EvoC2Rust: Projektweite C-zu-Rust-Übersetzung mit Skeleton‑Guided Framework
Ein neues Tool namens EvoC2Rust bietet eine automatisierte Lösung, um komplette C-Projekte in Rust zu überführen. Das Framework nutzt einen „Skeleton‑Guided“-Ansatz, der die Komplexität von großen Codebasen bewältigt und dabei sowohl Regel‑ als auch LLM‑Methoden kombiniert.
Traditionelle Regel‑basierte Verfahren stoßen bei umfangreichen Projekten oft an ihre Grenzen, weil sie die Sicherheit und Idiomatik des Codes nicht vollständig gewährleisten können. Auf der anderen Seite erzeugen LLM‑basierte Ansätze häufig semantisch inkorrekte Rust‑Versionen, weil sie stark von den Abhängigkeiten im gesamten Projekt abhängig sind. EvoC2Rust adressiert diese Schwächen, indem es die C‑Codebasis in funktionale Module zerlegt und ein LLM mit Feature‑Mapping unterstützt, um Definitionen, Makros und Funktionsstubs zu übersetzen.

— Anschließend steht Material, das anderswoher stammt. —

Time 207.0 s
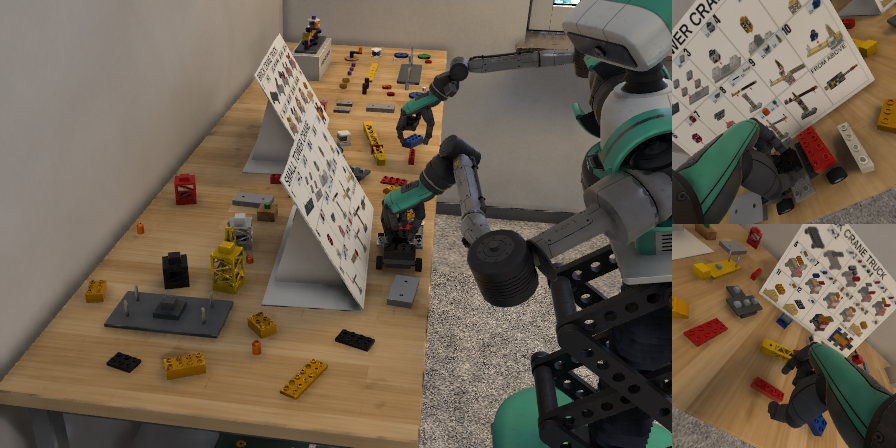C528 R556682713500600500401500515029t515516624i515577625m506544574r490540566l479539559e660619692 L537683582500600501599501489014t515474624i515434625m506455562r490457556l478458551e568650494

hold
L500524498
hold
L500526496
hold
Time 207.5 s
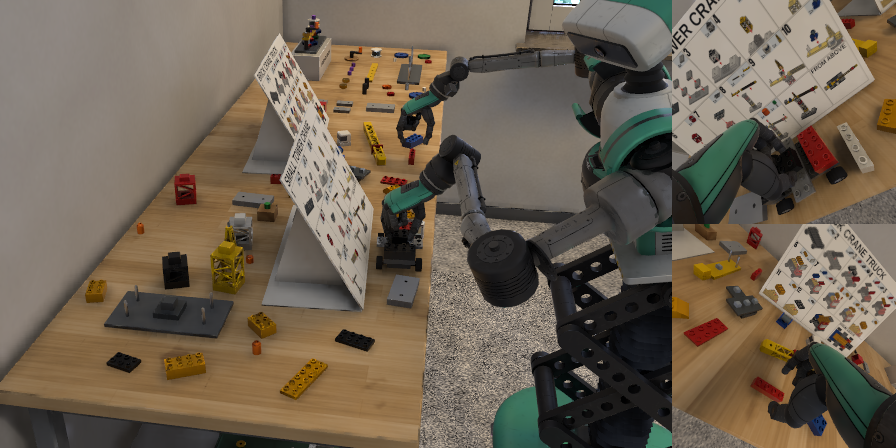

Der Übersetzungsprozess besteht aus drei Phasen: Erstens wird ein kompilerbarer Rust‑Skeleton erzeugt, indem Funktionsstubs generiert werden. Zweitens werden die einzelnen Funktionen schrittweise übersetzt und die entsprechenden Platzhalter ersetzt. Drittens werden eventuelle Kompilierungsfehler durch eine Kombination aus LLM‑Feedback und statischer Analyse behoben. Durch diese evolutionäre Vorgehensweise nutzt EvoC2Rust die Stärken beider Ansätze.
In umfangreichen Tests mit Open‑Source‑Benchmarks und sechs Industrieprojekten zeigte EvoC2Rust eine deutlich bessere Leistung als die stärkste LLM‑basierte Basis. Die Syntax‑Genauigkeit lag 17,24 % höher, während die semantische Übereinstimmung um 14,3 % verbessert wurde. Diese Ergebnisse unterstreichen die Effektivität des Frameworks für die projektweite C‑zu‑Rust‑Übersetzung.
Mit EvoC2Rust können Entwickler sicherstellen, dass ihre Legacy‑C‑Codebasen nicht nur in Rust übersetzt, sondern auch sicher, wartbar und idiomatisch korrekt bleiben. Das Tool markiert einen wichtigen Schritt in Richtung moderner, sicherheitskritischer Softwaresysteme.